Friday, February 8, 2013

Think Before You Lend

Do not lend to anyone stronger than yourself. If you do, resign yourself to loss -- Ecclesiasticus 8:13.

To wage war against England, Phillip IV of France became deeply indebted to the Knights Templar in 1307. To shed the debt, Phillip accused the knights of heresy, and ordered them burned at the stake.

To wage war against France, Edward III of England borrowed money from the banks of the Bardi and Peruzzi families. His defaults in 1343 and 1346 destroyed both banks, and that brought down a third bank. (Later, to borrow money, Edward had to leave his queen and children as security.)

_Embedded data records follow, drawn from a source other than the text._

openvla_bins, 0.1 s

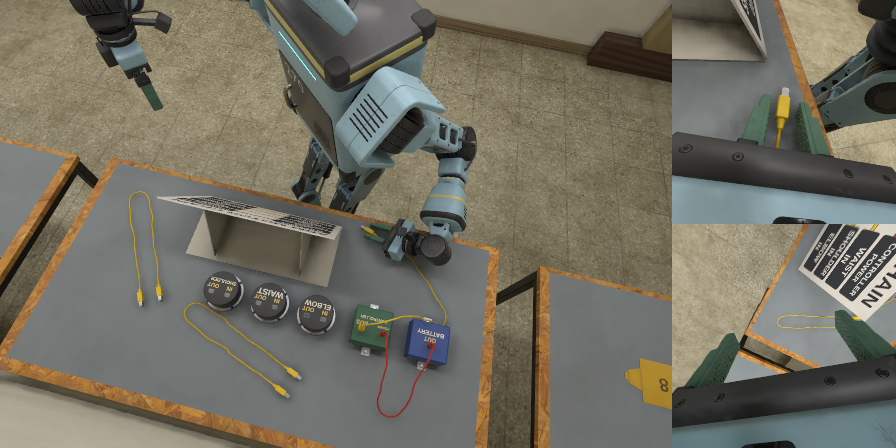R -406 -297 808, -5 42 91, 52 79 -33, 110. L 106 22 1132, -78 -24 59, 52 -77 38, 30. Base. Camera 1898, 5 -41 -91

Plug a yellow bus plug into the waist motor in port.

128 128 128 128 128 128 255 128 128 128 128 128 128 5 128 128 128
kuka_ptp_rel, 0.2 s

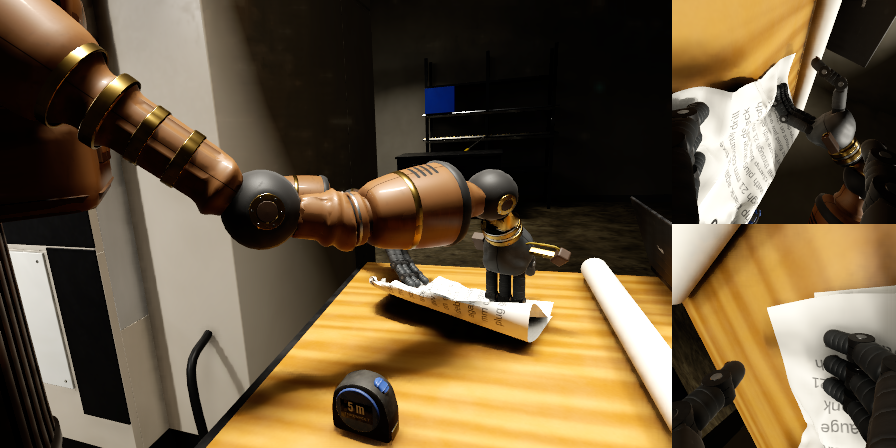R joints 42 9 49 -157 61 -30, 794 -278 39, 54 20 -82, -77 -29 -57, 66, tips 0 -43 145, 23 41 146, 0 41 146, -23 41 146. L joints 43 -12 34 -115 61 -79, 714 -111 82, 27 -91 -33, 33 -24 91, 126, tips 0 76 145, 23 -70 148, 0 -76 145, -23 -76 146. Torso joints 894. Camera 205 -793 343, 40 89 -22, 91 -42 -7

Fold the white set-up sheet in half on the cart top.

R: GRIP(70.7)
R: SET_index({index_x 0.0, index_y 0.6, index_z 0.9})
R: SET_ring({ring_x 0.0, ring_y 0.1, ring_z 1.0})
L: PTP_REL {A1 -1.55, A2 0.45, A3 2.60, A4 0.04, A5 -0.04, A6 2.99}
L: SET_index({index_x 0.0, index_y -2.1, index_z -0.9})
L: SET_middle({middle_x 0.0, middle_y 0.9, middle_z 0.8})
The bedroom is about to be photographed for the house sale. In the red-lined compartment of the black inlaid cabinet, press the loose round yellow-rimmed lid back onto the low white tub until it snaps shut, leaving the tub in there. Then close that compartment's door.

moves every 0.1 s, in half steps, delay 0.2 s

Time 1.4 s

In 15th century France, merchant and financier Jacques Coeur of Bourges was believed to be the richest man in the world. Charles VII and other powerful people were indebted to him. To rid themselves of this burden, Charles and his associates falsely accused Coeur of various crimes, including the murder of the king's mistress. Wrongly convicted, he was fined, and his property confiscated, mostly by the king.

The London bank of the Medici closed in 1472 because it could not recoup its loan to King Edward IV. (Pesky bunch, those Edwards.) The Medici family bank in Bruges lost money because Charles the Bold of Burgundy refused to repay. Other defaulted loans to the powerful caused this bank to be liquidated. As a bank manager of the time said, "No ever become embroiled with great lords without losing his feathers in the end."

We have today's version of this type of financing. The client lends money to a bank through a Guaranteed Investment Certificate (GIC). Its fixed-period allows the bank to arrange its affairs to its own schedule and needs.

On the other hand, a bank lends money by way of a call loan. The borrowed money must be returned immediately the bank demands it. Whether borrowing or lending, the bank is in control, not the client.

It gets worse. By way of financial legerdemain, the Government of Cyprus, in 2013, shifted the enormous debt of the nation's banks onto the shoulders of depositors. According to the Toronto Star, the Canadian version of this manoeuvre entails the government placing a bank's debt on not just stockholders, but on anyone who has made a loan such as a GIC, paid into a mutual fund, or even deposited money into a savings account.